On-Demand Spin-Orbit Interaction from Which-Layer Tunability in Bilayer Graphene

TL;DR

This paper presents a method to achieve highly tunable spin-orbit interaction in bilayer graphene by shifting carriers between layers using an electric field, enabling ON/OFF switching and new spin control possibilities.

Contribution

The study introduces a novel approach for on-demand, broad-range tunability of spin-orbit interaction in graphene multilayers via which-layer inhomogeneity.

Findings

Complete tunability and ON/OFF switching of SOI in bilayer graphene.

Demonstration of electrically driven spin resonance.

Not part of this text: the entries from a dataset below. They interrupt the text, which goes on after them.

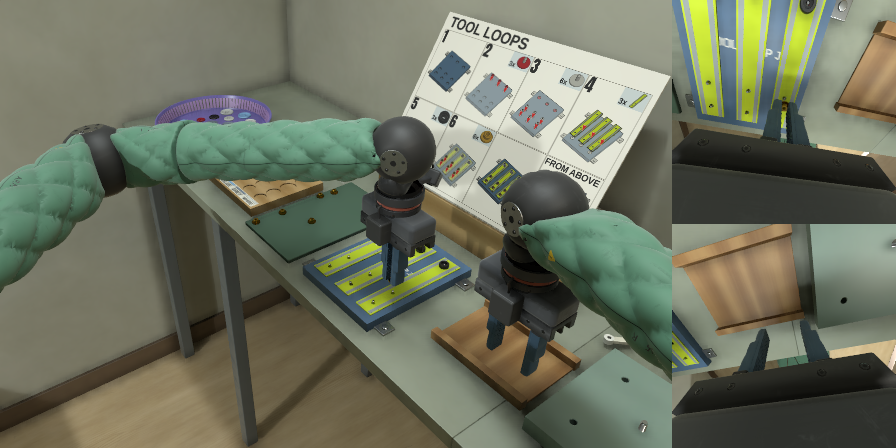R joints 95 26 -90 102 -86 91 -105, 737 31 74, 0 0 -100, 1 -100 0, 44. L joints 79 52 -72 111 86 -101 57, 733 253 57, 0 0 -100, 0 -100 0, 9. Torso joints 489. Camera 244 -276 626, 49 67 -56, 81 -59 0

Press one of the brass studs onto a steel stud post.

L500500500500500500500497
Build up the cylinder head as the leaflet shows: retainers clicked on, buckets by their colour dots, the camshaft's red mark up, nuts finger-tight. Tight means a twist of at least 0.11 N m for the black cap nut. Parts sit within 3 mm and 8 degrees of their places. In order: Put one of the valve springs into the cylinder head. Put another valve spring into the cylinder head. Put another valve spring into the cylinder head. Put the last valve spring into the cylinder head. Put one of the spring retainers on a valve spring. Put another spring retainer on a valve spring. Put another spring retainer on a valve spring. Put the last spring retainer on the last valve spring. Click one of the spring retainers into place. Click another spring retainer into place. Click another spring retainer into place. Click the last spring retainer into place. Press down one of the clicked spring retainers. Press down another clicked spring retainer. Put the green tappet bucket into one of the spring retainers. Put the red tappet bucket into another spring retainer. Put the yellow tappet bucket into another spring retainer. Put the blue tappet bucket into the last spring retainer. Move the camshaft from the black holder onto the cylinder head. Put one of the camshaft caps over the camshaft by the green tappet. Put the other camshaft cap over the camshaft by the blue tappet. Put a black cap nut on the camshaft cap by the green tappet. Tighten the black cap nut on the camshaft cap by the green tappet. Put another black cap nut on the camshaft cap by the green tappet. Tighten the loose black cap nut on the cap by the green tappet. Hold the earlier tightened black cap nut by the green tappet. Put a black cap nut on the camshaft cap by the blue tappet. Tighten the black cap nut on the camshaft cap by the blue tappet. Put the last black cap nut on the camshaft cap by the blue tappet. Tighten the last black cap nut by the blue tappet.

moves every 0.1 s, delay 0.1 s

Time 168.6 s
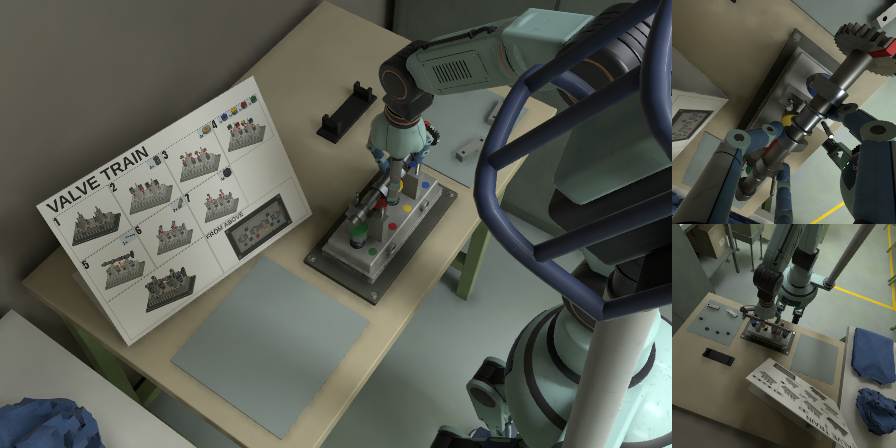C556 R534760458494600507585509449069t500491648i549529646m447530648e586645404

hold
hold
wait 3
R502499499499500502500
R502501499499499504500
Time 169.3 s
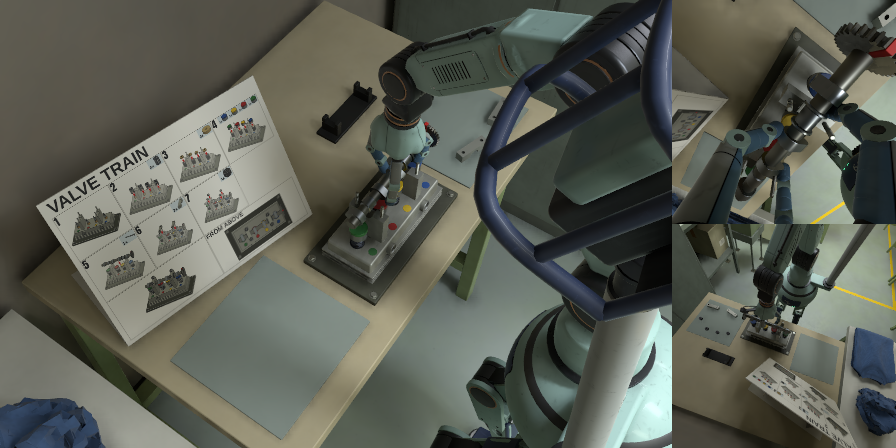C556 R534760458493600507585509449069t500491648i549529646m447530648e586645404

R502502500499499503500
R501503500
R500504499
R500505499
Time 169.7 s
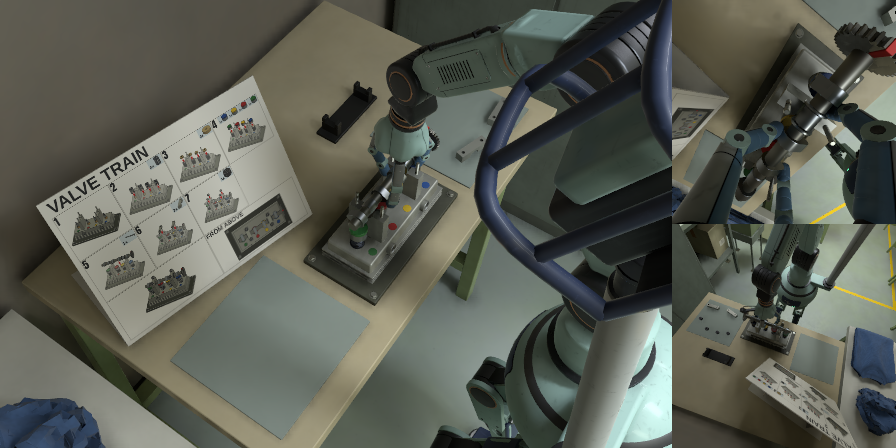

Potential for topological phases with different valley Hall conductivities.

Abstract

Spin-orbit interaction (SOI) that is gate-tunable over a broad range is essential to exploiting novel spin phenomena. Achieving this regime has remained elusive because of the weakness of the underlying relativistic coupling and lack of its tunability in solids. Here we outline a general strategy that enables exceptionally high tunability of SOI through creating a which-layer spin-orbit field inhomogeneity in graphene multilayers. An external transverse electric field is applied to shift carriers between the layers with strong and weak SOI. Because graphene layers are separated by sub-nm scales, exceptionally high tunability of SOI can be achieved through a minute carrier displacement. A detailed analysis of the experimentally relevant case of bilayer graphene on a semiconducting transition metal dichalchogenide substrate is presented. In this system, a complete tunability of SOI amounting to its ON/OFF switching can be achieved. New opportunities for spin control are exemplified with electrically driven spin resonance and topological phases with different quantized intrinsic valley Hall conductivities.